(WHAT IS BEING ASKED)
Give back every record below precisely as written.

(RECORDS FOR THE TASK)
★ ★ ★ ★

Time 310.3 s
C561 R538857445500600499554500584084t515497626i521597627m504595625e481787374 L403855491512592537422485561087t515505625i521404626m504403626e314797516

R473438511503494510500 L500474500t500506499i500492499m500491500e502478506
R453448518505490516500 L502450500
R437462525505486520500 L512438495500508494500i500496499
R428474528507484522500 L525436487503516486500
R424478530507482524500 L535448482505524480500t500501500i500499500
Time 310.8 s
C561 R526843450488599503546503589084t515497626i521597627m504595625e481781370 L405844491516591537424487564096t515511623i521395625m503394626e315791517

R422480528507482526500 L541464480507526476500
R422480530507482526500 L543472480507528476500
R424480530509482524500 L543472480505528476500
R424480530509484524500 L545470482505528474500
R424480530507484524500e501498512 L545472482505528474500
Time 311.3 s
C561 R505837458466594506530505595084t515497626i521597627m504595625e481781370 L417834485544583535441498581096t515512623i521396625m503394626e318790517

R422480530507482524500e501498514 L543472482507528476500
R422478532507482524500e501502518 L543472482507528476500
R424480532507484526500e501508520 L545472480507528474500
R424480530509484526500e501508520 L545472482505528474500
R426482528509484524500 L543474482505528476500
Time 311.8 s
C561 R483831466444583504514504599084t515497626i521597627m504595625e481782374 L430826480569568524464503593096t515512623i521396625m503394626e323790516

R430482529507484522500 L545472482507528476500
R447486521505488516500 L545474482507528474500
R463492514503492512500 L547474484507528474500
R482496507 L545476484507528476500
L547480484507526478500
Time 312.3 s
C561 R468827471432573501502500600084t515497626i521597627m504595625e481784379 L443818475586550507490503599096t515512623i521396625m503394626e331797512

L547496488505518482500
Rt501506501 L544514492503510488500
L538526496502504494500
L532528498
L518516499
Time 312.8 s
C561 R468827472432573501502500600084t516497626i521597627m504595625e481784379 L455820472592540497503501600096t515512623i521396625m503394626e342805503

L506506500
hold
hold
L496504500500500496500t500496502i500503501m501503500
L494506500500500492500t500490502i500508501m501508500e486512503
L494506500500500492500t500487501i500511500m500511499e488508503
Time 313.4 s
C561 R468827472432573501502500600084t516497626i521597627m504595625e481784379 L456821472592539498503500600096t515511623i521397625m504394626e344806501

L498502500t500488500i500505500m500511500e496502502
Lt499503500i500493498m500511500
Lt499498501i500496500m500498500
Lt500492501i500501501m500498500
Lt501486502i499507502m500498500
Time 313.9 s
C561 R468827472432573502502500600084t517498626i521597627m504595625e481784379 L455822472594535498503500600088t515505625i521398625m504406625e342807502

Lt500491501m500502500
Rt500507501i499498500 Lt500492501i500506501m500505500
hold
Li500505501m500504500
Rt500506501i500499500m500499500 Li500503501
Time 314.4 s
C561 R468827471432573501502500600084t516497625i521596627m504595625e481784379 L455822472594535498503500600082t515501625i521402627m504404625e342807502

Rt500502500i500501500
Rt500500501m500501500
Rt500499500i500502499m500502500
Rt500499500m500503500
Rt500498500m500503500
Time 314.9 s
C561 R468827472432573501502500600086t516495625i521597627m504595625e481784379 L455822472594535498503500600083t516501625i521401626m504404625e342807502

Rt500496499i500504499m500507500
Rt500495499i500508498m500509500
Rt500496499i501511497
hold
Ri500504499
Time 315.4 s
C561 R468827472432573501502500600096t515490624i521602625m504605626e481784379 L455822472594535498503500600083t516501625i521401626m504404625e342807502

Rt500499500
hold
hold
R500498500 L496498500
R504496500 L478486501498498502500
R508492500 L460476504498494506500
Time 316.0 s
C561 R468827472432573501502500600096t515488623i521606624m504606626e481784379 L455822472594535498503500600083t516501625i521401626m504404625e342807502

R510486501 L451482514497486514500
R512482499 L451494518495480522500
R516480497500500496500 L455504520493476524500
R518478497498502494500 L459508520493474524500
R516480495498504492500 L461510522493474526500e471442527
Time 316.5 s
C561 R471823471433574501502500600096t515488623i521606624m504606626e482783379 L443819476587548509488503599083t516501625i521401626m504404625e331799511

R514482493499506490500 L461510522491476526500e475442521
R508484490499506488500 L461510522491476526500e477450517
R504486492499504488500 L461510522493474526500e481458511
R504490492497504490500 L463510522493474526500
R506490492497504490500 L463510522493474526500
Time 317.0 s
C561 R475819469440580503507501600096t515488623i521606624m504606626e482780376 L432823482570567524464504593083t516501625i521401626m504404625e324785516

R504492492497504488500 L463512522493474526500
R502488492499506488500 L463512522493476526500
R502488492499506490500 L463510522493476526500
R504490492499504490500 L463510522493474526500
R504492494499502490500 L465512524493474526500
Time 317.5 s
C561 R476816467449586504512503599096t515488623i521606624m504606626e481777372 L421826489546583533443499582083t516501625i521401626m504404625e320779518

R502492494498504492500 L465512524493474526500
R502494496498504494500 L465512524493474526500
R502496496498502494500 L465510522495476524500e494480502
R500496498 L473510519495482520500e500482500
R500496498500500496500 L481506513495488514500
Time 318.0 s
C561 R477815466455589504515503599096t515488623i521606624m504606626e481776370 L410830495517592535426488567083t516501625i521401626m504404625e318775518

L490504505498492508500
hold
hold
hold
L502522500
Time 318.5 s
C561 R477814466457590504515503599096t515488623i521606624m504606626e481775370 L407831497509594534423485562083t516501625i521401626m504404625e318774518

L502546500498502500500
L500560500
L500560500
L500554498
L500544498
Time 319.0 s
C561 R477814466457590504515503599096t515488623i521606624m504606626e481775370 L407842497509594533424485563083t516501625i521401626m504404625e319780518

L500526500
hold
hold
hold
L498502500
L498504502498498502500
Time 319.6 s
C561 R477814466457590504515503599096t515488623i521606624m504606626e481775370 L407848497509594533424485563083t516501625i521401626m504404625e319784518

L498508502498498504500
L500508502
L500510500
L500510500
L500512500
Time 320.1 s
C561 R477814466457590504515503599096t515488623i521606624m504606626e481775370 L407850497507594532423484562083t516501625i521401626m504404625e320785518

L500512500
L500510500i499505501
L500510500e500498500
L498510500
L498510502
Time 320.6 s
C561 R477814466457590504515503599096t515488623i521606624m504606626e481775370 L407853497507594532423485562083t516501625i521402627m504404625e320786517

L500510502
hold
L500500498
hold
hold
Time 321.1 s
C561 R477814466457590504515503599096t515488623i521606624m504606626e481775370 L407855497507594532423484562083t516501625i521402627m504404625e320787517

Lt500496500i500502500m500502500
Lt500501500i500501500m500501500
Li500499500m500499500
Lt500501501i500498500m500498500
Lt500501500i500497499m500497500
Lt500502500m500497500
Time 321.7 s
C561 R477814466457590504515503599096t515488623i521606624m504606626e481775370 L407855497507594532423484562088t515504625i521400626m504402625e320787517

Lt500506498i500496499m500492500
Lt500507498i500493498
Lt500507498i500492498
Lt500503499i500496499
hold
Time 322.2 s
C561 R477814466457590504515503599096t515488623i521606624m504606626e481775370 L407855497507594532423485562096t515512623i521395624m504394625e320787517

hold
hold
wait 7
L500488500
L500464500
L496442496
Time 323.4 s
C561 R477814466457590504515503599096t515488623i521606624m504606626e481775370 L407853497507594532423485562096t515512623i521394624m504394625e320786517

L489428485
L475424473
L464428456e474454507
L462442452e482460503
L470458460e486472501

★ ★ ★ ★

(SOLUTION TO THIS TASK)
Time 310.3 s
C561 R538857445500600499554500584084t515497626i521597627m504595625e481787374 L403855491512592537422485561087t515505625i521404626m504403626e314797516

R473438511503494510500 L500474500t500506499i500492499m500491500e502478506
R453448518505490516500 L502450500
R437462525505486520500 L512438495500508494500i500496499
R428474528507484522500 L525436487503516486500
R424478530507482524500 L535448482505524480500t500501500i500499500
Time 310.8 s
C561 R526843450488599503546503589084t515497626i521597627m504595625e481781370 L405844491516591537424487564096t515511623i521395625m503394626e315791517

R422480528507482526500 L541464480507526476500
R422480530507482526500 L543472480507528476500
R424480530509482524500 L543472480505528476500
R424480530509484524500 L545470482505528474500
R424480530507484524500e501498512 L545472482505528474500
Time 311.3 s
C561 R505837458466594506530505595084t515497626i521597627m504595625e481781370 L417834485544583535441498581096t515512623i521396625m503394626e318790517

R422480530507482524500e501498514 L543472482507528476500
R422478532507482524500e501502518 L543472482507528476500
R424480532507484526500e501508520 L545472480507528474500
R424480530509484526500e501508520 L545472482505528474500
R426482528509484524500 L543474482505528476500
Time 311.8 s
C561 R483831466444583504514504599084t515497626i521597627m504595625e481782374 L430826480569568524464503593096t515512623i521396625m503394626e323790516

R430482529507484522500 L545472482507528476500
R447486521505488516500 L545474482507528474500
R463492514503492512500 L547474484507528474500
R482496507 L545476484507528476500
L547480484507526478500
Time 312.3 s
C561 R468827471432573501502500600084t515497626i521597627m504595625e481784379 L443818475586550507490503599096t515512623i521396625m503394626e331797512

L547496488505518482500
Rt501506501 L544514492503510488500
L538526496502504494500
L532528498
L518516499
Time 312.8 s
C561 R468827472432573501502500600084t516497626i521597627m504595625e481784379 L455820472592540497503501600096t515512623i521396625m503394626e342805503

L506506500
hold
hold
L496504500500500496500t500496502i500503501m501503500
L494506500500500492500t500490502i500508501m501508500e486512503
L494506500500500492500t500487501i500511500m500511499e488508503
Time 313.4 s
C561 R468827472432573501502500600084t516497626i521597627m504595625e481784379 L456821472592539498503500600096t515511623i521397625m504394626e344806501

L498502500t500488500i500505500m500511500e496502502
Lt499503500i500493498m500511500
Lt499498501i500496500m500498500
Lt500492501i500501501m500498500
Lt501486502i499507502m500498500
Time 313.9 s
C561 R468827472432573502502500600084t517498626i521597627m504595625e481784379 L455822472594535498503500600088t515505625i521398625m504406625e342807502

Lt500491501m500502500
Rt500507501i499498500 Lt500492501i500506501m500505500
hold
Li500505501m500504500
Rt500506501i500499500m500499500 Li500503501
Time 314.4 s
C561 R468827471432573501502500600084t516497625i521596627m504595625e481784379 L455822472594535498503500600082t515501625i521402627m504404625e342807502

Rt500502500i500501500
Rt500500501m500501500
Rt500499500i500502499m500502500
Rt500499500m500503500
Rt500498500m500503500
Time 314.9 s
C561 R468827472432573501502500600086t516495625i521597627m504595625e481784379 L455822472594535498503500600083t516501625i521401626m504404625e342807502

Rt500496499i500504499m500507500
Rt500495499i500508498m500509500
Rt500496499i501511497
hold
Ri500504499
Time 315.4 s
C561 R468827472432573501502500600096t515490624i521602625m504605626e481784379 L455822472594535498503500600083t516501625i521401626m504404625e342807502

Rt500499500
hold
hold
R500498500 L496498500
R504496500 L478486501498498502500
R508492500 L460476504498494506500
Time 316.0 s
C561 R468827472432573501502500600096t515488623i521606624m504606626e481784379 L455822472594535498503500600083t516501625i521401626m504404625e342807502

R510486501 L451482514497486514500
R512482499 L451494518495480522500
R516480497500500496500 L455504520493476524500
R518478497498502494500 L459508520493474524500
R516480495498504492500 L461510522493474526500e471442527
Time 316.5 s
C561 R471823471433574501502500600096t515488623i521606624m504606626e482783379 L443819476587548509488503599083t516501625i521401626m504404625e331799511

R514482493499506490500 L461510522491476526500e475442521
R508484490499506488500 L461510522491476526500e477450517
R504486492499504488500 L461510522493474526500e481458511
R504490492497504490500 L463510522493474526500
R506490492497504490500 L463510522493474526500
Time 317.0 s
C561 R475819469440580503507501600096t515488623i521606624m504606626e482780376 L432823482570567524464504593083t516501625i521401626m504404625e324785516

R504492492497504488500 L463512522493474526500
R502488492499506488500 L463512522493476526500
R502488492499506490500 L463510522493476526500
R504490492499504490500 L463510522493474526500
R504492494499502490500 L465512524493474526500
Time 317.5 s
C561 R476816467449586504512503599096t515488623i521606624m504606626e481777372 L421826489546583533443499582083t516501625i521401626m504404625e320779518

R502492494498504492500 L465512524493474526500
R502494496498504494500 L465512524493474526500
R502496496498502494500 L465510522495476524500e494480502
R500496498 L473510519495482520500e500482500
R500496498500500496500 L481506513495488514500
Time 318.0 s
C561 R477815466455589504515503599096t515488623i521606624m504606626e481776370 L410830495517592535426488567083t516501625i521401626m504404625e318775518

L490504505498492508500
hold
hold
hold
L502522500
Time 318.5 s
C561 R477814466457590504515503599096t515488623i521606624m504606626e481775370 L407831497509594534423485562083t516501625i521401626m504404625e318774518

L502546500498502500500
L500560500
L500560500
L500554498
L500544498
Time 319.0 s
C561 R477814466457590504515503599096t515488623i521606624m504606626e481775370 L407842497509594533424485563083t516501625i521401626m504404625e319780518

L500526500
hold
hold
hold
L498502500
L498504502498498502500
Time 319.6 s
C561 R477814466457590504515503599096t515488623i521606624m504606626e481775370 L407848497509594533424485563083t516501625i521401626m504404625e319784518

L498508502498498504500
L500508502
L500510500
L500510500
L500512500
Time 320.1 s
C561 R477814466457590504515503599096t515488623i521606624m504606626e481775370 L407850497507594532423484562083t516501625i521401626m504404625e320785518

L500512500
L500510500i499505501
L500510500e500498500
L498510500
L498510502
Time 320.6 s
C561 R477814466457590504515503599096t515488623i521606624m504606626e481775370 L407853497507594532423485562083t516501625i521402627m504404625e320786517

L500510502
hold
L500500498
hold
hold
Time 321.1 s
C561 R477814466457590504515503599096t515488623i521606624m504606626e481775370 L407855497507594532423484562083t516501625i521402627m504404625e320787517

Lt500496500i500502500m500502500
Lt500501500i500501500m500501500
Li500499500m500499500
Lt500501501i500498500m500498500
Lt500501500i500497499m500497500
Lt500502500m500497500
Time 321.7 s
C561 R477814466457590504515503599096t515488623i521606624m504606626e481775370 L407855497507594532423484562088t515504625i521400626m504402625e320787517

Lt500506498i500496499m500492500
Lt500507498i500493498
Lt500507498i500492498
Lt500503499i500496499
hold
Time 322.2 s
C561 R477814466457590504515503599096t515488623i521606624m504606626e481775370 L407855497507594532423485562096t515512623i521395624m504394625e320787517

hold
hold
wait 7
L500488500
L500464500
L496442496
Time 323.4 s
C561 R477814466457590504515503599096t515488623i521606624m504606626e481775370 L407853497507594532423485562096t515512623i521394624m504394625e320786517

L489428485
L475424473
L464428456e474454507
L462442452e482460503
L470458460e486472501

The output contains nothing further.